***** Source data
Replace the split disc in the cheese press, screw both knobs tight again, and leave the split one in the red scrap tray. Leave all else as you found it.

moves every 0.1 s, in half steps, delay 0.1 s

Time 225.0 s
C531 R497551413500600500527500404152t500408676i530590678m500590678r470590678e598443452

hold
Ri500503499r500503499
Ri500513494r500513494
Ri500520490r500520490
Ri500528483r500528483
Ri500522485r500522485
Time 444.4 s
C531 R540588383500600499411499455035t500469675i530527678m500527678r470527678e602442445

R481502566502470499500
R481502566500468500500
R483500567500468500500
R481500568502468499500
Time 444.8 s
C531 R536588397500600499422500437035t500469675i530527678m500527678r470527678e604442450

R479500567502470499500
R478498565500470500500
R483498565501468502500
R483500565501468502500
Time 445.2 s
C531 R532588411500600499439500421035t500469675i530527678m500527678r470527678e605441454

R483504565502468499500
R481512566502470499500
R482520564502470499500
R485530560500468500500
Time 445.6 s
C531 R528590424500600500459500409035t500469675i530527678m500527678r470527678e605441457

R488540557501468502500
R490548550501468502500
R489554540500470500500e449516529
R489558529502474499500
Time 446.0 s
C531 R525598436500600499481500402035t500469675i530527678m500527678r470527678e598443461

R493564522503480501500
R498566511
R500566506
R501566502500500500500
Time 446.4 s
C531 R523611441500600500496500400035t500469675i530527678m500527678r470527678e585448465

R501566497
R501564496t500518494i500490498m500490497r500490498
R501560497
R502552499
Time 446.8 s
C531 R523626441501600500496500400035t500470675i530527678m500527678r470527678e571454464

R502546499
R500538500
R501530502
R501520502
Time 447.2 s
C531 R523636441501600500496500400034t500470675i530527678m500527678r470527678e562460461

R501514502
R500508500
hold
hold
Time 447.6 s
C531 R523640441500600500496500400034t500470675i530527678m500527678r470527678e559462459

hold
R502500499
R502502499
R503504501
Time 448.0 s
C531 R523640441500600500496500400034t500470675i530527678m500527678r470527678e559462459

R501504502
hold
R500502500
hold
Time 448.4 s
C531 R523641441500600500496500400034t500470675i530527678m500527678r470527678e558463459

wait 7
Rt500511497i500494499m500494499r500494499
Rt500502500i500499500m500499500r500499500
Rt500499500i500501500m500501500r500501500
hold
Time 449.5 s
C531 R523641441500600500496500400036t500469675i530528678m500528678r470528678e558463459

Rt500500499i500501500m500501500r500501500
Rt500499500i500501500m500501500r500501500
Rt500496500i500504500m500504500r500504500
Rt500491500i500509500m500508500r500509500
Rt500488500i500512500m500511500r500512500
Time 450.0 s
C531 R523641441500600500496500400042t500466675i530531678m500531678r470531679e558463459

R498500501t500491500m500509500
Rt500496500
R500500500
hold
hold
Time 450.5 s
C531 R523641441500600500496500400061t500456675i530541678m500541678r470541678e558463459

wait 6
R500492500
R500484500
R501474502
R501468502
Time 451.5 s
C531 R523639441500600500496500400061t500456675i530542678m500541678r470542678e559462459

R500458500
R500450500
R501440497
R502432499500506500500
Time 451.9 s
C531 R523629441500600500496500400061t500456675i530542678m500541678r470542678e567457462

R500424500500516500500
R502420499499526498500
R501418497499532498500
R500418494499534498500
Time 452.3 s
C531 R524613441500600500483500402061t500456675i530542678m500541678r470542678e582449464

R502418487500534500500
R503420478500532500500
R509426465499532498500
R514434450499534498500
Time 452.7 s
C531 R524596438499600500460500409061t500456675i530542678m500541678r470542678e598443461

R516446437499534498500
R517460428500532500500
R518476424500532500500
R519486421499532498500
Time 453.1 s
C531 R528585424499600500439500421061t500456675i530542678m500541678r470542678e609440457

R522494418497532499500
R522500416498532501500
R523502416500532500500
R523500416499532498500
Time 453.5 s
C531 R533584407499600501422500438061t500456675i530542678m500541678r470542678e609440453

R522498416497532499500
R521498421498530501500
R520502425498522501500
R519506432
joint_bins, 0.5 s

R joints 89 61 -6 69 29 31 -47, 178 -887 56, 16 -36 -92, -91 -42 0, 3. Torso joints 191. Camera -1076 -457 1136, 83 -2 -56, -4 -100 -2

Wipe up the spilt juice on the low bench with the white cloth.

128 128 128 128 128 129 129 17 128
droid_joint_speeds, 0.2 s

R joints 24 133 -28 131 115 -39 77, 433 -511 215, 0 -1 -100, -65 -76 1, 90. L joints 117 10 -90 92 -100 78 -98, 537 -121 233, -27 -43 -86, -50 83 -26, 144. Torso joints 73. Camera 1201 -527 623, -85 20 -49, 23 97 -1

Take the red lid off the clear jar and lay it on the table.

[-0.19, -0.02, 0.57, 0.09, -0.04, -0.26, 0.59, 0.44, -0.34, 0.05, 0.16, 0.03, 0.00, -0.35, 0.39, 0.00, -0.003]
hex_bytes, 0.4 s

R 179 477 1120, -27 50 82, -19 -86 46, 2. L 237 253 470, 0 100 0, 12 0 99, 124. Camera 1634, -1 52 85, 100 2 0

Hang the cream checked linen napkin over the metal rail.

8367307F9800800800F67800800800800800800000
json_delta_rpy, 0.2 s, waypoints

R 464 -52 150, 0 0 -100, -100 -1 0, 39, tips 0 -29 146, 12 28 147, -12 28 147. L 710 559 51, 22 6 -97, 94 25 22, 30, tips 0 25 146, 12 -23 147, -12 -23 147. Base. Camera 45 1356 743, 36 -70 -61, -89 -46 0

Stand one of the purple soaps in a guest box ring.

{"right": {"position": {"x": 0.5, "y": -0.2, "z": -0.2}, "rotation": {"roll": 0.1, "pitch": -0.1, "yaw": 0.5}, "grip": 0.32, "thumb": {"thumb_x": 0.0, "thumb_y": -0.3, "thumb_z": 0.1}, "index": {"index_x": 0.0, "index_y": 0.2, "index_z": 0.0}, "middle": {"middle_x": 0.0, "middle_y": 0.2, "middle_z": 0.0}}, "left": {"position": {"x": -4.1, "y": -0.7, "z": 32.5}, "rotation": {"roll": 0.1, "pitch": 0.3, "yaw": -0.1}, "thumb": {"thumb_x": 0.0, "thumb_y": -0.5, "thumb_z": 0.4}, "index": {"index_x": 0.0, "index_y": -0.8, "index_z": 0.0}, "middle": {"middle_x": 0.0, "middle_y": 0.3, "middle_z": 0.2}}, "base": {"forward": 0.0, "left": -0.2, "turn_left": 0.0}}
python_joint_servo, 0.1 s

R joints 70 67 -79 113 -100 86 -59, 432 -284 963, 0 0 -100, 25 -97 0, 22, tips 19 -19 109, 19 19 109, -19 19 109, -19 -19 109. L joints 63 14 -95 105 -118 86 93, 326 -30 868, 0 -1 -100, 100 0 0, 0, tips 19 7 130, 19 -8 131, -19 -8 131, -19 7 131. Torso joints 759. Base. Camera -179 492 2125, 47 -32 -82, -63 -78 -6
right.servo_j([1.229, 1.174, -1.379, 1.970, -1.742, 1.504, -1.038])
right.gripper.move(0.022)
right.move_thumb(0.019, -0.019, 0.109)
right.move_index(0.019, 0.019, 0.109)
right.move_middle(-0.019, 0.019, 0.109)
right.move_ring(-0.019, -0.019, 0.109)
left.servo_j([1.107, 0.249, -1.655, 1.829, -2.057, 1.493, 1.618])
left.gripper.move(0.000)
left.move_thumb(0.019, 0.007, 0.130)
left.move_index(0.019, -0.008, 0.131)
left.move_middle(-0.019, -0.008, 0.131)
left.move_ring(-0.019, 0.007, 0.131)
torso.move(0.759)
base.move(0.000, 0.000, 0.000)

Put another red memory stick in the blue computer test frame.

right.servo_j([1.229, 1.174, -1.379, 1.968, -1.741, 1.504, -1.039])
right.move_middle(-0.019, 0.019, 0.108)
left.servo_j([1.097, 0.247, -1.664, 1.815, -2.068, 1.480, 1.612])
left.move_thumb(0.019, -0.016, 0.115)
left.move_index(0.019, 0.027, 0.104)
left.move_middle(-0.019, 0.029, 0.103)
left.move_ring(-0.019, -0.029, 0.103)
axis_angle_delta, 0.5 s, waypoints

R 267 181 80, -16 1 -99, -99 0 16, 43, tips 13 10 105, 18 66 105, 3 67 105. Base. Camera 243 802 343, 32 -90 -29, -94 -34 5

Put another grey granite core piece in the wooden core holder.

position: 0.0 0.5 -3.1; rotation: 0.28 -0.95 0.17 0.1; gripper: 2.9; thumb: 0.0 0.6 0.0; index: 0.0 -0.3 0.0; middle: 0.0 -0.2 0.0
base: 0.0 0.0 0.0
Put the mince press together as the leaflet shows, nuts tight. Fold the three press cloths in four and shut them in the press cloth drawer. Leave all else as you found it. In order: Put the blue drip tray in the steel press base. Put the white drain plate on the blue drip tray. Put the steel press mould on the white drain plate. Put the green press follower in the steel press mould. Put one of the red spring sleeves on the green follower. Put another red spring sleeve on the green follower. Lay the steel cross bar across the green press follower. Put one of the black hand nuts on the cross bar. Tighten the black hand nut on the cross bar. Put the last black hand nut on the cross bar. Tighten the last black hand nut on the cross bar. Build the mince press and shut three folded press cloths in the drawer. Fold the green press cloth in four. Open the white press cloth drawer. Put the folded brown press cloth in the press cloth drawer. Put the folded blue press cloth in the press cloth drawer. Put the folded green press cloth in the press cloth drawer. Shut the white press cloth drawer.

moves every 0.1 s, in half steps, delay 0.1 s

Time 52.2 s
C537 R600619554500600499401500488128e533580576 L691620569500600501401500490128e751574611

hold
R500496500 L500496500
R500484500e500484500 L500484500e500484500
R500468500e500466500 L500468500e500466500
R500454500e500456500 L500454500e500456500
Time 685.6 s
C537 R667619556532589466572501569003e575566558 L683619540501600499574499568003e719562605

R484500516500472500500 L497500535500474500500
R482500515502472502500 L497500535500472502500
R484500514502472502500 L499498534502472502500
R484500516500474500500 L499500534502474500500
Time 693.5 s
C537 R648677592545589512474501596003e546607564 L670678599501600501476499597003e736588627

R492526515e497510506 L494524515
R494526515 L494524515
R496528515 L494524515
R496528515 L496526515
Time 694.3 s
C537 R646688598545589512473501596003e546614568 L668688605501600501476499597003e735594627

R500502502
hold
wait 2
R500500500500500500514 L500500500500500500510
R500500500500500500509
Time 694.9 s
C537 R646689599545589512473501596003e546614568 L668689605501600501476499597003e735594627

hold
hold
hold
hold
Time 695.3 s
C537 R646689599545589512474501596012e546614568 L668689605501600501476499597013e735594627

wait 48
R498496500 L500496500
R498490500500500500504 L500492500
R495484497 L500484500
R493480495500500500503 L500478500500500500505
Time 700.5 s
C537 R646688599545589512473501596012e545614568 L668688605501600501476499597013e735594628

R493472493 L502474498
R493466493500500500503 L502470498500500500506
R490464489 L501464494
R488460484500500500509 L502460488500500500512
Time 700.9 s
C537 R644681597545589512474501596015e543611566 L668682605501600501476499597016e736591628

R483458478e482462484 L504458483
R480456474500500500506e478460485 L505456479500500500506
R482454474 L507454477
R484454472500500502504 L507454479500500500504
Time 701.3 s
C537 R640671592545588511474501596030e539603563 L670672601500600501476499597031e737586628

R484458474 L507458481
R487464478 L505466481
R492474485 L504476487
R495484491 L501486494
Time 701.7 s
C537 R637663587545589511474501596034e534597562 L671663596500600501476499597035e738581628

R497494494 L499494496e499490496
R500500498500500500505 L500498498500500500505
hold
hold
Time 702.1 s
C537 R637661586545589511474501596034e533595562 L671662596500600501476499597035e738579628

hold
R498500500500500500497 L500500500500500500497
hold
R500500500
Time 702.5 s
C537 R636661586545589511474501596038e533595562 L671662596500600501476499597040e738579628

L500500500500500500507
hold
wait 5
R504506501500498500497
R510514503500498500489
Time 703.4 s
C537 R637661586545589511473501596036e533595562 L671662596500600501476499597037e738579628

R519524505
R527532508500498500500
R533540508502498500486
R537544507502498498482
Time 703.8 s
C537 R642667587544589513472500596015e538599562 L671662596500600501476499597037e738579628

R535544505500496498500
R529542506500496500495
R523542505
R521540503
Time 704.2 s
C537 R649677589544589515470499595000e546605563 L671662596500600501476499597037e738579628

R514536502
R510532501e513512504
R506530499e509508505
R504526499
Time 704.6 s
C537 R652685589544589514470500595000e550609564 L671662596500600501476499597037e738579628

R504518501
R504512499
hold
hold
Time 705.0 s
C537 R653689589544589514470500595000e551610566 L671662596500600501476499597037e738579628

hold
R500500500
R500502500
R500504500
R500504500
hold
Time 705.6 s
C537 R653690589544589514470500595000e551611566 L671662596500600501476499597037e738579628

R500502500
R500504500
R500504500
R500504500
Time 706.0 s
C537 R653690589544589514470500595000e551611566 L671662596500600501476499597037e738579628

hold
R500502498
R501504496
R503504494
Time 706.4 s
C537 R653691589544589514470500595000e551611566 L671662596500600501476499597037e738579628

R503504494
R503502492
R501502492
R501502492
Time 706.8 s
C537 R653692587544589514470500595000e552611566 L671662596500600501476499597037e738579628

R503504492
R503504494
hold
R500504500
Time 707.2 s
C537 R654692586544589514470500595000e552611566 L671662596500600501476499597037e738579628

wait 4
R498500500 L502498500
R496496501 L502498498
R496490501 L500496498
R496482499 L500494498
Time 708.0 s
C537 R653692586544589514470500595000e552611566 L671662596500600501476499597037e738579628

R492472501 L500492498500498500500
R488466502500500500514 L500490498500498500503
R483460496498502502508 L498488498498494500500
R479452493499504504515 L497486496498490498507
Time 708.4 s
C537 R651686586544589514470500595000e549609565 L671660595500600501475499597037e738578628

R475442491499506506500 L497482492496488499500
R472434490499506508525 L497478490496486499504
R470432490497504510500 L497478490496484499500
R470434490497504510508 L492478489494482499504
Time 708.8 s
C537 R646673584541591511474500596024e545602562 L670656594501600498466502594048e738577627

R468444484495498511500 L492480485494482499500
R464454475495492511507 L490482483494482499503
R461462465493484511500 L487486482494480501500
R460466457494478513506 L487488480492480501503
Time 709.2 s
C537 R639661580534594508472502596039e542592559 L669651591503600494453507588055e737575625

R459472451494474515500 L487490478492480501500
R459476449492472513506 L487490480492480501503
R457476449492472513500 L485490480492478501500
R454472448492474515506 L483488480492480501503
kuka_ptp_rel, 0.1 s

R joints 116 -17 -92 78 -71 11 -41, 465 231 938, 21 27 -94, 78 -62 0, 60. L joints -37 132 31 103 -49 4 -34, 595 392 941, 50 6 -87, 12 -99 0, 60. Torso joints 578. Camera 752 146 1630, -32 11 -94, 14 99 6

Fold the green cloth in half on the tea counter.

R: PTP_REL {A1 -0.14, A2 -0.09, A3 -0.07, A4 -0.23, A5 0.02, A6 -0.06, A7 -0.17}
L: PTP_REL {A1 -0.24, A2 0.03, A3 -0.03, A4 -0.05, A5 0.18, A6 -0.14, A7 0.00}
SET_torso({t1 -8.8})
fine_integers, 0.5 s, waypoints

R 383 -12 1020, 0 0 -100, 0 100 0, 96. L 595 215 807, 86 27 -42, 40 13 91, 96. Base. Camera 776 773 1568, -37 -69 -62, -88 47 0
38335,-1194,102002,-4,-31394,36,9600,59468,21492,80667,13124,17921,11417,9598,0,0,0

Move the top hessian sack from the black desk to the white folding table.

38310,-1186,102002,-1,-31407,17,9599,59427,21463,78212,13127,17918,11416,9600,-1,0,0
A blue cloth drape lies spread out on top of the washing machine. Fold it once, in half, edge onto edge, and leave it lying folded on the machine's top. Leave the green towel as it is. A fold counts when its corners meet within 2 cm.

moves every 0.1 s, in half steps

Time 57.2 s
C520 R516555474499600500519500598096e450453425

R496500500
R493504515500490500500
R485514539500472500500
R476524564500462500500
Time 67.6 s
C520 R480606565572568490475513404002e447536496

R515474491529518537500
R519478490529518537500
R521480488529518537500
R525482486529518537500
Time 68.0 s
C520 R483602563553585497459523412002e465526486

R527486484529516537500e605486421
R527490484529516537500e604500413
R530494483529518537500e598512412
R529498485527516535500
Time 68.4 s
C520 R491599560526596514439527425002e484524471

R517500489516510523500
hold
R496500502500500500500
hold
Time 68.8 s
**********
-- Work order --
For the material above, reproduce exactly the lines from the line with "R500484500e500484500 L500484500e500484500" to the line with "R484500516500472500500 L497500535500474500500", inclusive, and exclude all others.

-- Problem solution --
R500484500e500484500 L500484500e500484500
R500468500e500466500 L500468500e500466500
R500454500e500456500 L500454500e500456500
Time 685.6 s
C537 R667619556532589466572501569003e575566558 L683619540501600499574499568003e719562605

R484500516500472500500 L497500535500474500500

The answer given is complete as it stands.